AI Alignment: A Complex Problem That Cannot be Solved in Four Years, Experts Say
OpenAI, the renowned artificial intelligence (AI) research organization, recently made waves with its ambitious announcement about tackling the issue of AI alignment. The company revealed its plan to invest 20% of its compute over the next four years on alignment, forming a new Superalignment team led by co-founder and Chief Scientist Illya Sutskever and Jan Leike, the newly appointed Head of Alignment. While OpenAI aims to solve the core technical challenges of superintelligence, experts from the AI community have expressed doubts about the feasibility of such a goal.
The need for AI alignment has become increasingly urgent as AI continues to advance by leaps and bounds. With the recent development of AI models like ChatGPT and DALL.E, it is crucial to ensure that these systems behave in accordance with human intent and do not go astray. However, aligning AI models with human values is a complex task that is not as straightforward as controlling a car.

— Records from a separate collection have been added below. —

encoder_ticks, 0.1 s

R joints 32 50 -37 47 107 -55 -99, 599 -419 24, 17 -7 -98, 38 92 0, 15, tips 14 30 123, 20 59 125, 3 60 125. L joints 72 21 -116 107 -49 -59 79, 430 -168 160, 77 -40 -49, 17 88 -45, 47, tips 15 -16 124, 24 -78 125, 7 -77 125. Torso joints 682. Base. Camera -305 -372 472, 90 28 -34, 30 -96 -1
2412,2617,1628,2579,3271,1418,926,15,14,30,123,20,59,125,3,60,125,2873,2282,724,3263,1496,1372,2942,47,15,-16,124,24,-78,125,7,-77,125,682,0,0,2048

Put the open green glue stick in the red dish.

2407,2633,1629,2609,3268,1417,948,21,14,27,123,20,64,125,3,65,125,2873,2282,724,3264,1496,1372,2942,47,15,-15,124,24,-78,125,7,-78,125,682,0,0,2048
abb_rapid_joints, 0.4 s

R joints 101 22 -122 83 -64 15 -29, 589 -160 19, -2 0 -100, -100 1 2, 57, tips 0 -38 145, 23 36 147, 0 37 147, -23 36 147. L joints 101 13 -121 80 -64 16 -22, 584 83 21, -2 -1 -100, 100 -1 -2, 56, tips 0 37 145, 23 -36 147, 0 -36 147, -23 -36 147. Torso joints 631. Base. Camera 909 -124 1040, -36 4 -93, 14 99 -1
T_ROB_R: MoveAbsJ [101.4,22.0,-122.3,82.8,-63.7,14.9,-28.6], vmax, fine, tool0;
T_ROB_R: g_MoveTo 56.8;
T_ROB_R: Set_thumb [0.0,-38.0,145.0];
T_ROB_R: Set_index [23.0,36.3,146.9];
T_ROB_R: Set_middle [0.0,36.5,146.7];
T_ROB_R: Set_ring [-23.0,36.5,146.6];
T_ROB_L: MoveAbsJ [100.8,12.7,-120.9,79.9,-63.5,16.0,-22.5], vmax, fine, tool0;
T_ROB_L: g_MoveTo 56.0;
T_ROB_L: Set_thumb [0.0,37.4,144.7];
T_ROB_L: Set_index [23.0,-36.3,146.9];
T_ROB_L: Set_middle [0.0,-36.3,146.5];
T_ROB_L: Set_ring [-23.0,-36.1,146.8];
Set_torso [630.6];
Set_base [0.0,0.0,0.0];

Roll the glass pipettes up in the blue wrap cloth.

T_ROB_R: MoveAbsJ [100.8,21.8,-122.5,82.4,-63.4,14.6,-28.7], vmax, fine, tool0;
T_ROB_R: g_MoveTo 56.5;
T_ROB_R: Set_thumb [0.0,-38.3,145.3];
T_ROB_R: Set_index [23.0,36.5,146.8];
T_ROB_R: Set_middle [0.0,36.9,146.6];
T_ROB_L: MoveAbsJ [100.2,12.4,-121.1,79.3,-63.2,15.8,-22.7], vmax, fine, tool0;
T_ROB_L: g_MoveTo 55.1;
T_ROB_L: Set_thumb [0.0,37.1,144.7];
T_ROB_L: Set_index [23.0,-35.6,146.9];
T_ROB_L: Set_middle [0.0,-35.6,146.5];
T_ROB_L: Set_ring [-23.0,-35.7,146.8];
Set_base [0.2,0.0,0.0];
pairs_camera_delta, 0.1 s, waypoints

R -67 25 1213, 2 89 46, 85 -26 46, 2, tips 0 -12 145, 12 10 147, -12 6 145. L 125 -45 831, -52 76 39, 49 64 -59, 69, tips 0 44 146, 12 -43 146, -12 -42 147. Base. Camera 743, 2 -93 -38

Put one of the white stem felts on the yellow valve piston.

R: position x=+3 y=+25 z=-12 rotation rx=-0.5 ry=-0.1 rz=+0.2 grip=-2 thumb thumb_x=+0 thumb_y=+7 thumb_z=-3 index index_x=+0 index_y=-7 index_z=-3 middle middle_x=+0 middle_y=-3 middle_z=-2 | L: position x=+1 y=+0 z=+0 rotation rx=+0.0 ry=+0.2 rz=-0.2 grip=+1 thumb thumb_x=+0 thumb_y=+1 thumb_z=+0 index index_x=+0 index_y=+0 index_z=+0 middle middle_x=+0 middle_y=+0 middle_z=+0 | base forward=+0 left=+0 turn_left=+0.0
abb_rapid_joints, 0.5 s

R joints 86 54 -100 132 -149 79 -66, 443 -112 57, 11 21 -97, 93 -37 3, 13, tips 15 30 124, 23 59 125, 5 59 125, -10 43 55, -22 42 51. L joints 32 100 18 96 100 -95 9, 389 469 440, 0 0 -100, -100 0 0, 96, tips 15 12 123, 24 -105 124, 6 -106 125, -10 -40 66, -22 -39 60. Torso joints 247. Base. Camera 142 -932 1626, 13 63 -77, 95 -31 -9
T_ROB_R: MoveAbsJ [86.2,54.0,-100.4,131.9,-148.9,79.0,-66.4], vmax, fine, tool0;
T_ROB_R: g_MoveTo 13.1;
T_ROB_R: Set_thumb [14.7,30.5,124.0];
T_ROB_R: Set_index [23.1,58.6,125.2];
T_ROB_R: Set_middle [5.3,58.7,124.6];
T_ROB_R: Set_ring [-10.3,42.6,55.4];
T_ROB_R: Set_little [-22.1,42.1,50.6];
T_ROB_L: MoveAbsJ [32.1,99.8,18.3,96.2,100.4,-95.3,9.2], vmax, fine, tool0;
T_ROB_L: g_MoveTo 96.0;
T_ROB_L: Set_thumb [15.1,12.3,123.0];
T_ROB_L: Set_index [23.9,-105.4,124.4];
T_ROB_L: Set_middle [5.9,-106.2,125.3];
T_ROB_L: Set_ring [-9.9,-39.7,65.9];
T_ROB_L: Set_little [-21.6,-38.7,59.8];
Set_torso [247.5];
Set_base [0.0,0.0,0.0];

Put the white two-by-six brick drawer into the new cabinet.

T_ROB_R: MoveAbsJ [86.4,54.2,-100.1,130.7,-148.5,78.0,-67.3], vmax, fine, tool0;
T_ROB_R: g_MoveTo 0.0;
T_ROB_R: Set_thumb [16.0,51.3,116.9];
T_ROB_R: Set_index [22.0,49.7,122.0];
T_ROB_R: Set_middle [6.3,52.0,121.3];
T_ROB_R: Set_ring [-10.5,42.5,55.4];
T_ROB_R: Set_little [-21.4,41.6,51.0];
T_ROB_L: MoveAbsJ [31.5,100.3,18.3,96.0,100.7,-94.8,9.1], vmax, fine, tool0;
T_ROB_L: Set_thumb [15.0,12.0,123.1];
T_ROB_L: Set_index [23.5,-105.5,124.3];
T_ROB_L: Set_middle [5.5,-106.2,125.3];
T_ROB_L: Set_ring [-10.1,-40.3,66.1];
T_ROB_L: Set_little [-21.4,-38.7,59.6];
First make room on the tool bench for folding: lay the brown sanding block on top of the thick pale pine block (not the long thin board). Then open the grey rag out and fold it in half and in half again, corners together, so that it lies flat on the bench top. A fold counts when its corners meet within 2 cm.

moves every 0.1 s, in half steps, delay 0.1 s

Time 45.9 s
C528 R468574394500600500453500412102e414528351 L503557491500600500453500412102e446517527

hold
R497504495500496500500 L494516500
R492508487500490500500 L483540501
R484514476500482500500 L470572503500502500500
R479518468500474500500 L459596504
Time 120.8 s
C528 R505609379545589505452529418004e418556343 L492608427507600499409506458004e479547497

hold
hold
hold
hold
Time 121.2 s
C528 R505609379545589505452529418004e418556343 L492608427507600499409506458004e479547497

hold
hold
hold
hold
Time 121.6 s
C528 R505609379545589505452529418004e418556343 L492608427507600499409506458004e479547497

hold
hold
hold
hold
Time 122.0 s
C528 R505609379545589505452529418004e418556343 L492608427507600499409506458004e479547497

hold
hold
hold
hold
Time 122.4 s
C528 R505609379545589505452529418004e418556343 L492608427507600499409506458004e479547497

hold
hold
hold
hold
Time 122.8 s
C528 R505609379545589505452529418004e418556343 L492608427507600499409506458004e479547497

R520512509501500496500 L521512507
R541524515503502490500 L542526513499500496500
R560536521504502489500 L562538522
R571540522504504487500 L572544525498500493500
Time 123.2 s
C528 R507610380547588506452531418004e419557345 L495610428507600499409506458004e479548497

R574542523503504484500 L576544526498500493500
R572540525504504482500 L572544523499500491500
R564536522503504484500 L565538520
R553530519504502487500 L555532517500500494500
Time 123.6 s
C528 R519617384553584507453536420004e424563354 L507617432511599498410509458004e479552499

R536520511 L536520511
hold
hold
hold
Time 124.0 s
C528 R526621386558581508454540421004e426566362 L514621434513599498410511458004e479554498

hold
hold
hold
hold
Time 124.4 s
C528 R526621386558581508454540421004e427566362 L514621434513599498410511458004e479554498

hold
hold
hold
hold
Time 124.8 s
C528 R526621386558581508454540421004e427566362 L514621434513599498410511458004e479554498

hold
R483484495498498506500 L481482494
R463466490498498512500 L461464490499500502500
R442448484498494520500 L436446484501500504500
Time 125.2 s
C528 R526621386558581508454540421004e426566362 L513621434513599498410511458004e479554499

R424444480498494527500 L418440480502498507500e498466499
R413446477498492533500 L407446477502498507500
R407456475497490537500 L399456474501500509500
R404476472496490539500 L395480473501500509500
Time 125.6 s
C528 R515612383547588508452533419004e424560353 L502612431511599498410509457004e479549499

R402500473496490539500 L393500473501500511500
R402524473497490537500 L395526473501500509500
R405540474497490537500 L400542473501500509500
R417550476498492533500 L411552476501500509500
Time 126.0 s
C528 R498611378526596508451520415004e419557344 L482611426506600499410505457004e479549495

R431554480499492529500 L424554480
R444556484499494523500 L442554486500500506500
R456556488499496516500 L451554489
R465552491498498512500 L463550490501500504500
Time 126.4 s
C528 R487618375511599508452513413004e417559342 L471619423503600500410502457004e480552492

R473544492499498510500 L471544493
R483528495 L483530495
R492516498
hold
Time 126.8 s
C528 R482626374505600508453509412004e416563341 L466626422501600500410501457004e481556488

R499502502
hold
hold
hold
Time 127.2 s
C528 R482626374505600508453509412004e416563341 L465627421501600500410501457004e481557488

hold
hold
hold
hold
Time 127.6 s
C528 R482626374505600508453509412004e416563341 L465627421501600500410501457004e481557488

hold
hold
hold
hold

One of the significant challenges lies in identifying the specific values to align AI models with, as well as addressing conflicts and changes in these values over time. Humans have diverse values, which makes alignment a moving target. Different interpretations, applications, and contextual variations further complicate the matter. Achieving universal consensus on the right values for AI models seems challenging, given the dynamic nature of society and the myriad of cultural and philosophical perspectives.
Although the alignment problem is acknowledged as vital, scientists from the AI community have disputed OpenAI’s approach. Yann LeCun, Meta’s Chief AI Scientist, argued that the alignment problem is not solvable, let alone within a four-year timeframe. The French scientist compared it to safety challenges in other fields like transportation, stating that achieving reliability requires continuous refinement rather than a one-time solution.
Giada Pistilli, Principal Ethicist at Hugging Face, shares a similar opinion, emphasizing that the complexity of human values cannot be solved or summarized in AI models. Attempting to engineer solutions for social problems has historically proved unsuccessful. While Pistilli acknowledges OpenAI’s efforts, she believes that the problem may require a more mundane and less ambitious approach.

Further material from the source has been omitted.